Still on my journey to understand macros and the Nim AST...
Is there an easy way to get the fields of an object type at compile time in a macro? Or do I need to write another macro to walk the AST myself?
For example, given:
type Foo = object
a: int
b: string
Can I get something like:
getFields(Foo)
("a", int), ("b", string)
@SolitudeSF -- My understanding is fieldPairs only works on instances of a type, not on the`` typedesc`` itself.
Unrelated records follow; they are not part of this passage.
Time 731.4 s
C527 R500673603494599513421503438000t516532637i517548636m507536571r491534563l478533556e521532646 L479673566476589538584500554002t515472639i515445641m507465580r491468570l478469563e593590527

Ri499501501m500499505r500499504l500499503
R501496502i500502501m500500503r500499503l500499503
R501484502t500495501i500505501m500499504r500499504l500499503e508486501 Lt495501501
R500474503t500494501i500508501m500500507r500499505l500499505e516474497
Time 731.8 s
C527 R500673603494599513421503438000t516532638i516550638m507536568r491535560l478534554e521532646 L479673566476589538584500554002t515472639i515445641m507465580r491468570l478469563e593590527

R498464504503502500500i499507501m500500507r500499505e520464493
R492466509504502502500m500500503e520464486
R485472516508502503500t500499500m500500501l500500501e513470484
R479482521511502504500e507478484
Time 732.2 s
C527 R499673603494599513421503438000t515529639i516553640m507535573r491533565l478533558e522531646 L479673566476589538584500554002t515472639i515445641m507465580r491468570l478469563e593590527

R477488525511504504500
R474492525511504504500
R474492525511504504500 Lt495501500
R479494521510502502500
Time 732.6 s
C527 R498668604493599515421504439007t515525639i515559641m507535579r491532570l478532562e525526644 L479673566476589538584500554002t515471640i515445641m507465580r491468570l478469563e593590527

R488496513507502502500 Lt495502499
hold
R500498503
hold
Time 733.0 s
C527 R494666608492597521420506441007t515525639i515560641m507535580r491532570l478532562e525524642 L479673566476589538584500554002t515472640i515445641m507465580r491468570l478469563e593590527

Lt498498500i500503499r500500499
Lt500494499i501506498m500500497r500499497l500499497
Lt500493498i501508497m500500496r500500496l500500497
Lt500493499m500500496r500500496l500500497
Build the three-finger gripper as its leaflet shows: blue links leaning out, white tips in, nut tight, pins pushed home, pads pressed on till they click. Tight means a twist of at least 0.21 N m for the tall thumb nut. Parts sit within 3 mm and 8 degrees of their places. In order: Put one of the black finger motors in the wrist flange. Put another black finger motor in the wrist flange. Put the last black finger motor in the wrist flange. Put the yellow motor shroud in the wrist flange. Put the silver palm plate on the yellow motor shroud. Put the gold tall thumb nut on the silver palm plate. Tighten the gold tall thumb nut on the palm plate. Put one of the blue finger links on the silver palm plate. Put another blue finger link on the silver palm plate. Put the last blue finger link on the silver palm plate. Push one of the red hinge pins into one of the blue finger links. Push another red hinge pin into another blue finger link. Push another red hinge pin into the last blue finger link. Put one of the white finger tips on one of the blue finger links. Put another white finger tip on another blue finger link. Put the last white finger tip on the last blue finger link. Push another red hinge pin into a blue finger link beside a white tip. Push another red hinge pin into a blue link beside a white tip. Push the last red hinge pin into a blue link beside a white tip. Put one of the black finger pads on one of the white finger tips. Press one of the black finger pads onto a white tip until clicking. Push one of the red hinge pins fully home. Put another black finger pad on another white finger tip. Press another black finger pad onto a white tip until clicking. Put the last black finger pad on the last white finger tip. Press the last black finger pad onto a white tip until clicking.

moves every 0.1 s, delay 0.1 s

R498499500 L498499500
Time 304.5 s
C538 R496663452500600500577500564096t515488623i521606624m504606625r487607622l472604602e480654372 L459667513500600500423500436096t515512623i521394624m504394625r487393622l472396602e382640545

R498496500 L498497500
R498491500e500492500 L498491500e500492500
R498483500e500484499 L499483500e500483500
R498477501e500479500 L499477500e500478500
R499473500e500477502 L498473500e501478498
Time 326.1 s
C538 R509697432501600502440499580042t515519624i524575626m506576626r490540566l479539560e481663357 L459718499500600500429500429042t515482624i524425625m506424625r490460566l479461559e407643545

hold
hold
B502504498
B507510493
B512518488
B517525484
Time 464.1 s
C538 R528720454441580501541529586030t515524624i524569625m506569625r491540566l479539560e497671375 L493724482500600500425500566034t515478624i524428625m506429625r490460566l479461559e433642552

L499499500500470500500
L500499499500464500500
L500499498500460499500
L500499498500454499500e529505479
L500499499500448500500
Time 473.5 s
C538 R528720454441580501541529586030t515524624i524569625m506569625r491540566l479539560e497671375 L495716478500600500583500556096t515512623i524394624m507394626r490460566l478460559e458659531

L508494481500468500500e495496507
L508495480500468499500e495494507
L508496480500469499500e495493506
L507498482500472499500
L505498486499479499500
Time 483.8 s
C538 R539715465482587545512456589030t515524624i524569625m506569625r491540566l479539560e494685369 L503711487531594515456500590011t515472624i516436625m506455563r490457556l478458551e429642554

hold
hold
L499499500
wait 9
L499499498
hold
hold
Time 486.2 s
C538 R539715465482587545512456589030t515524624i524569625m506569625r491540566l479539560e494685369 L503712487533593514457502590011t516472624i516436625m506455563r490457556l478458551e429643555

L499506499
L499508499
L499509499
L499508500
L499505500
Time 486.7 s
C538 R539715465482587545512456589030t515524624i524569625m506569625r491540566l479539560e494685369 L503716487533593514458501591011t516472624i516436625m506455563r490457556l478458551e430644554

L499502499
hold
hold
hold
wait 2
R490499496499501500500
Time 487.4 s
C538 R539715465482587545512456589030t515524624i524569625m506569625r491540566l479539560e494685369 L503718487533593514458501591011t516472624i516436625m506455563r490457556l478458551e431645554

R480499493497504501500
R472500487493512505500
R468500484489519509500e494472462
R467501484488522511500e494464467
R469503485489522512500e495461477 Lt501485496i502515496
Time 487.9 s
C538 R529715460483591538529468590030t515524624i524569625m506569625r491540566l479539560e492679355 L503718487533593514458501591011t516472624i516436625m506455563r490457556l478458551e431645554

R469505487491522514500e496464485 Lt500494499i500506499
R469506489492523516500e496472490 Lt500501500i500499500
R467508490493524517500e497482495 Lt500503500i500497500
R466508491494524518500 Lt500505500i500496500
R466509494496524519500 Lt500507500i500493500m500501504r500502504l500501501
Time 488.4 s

fieldPairs(Foo) yields a type mismatch.
You might want something like this:
import macros
type Foo = object
a: int
b: string
macro getFields(x: typed): untyped =
let impl = getImpl(x)
let objFields = impl[2][2] # 2 is nnkObjectTy, 2 2 is nnkRecList
expectKind objFields, nnkRecList
result = nnkBracket.newTree()
for f in objFields:
expectKind f, nnkIdentDefs
result.add nnkPar.newTree(newLit f[0].strVal, newLit f[1].strVal)
for (fieldName, typeName) in getFields(Foo):
echo "Field: ", fieldName, " with type name ", typeName
It returns a bracket of (field name, type name) tuples. Both as strings, since you can't mix strings with types in a tuple. For more complicated objects you'd have to recurse on the fields with complex types of course.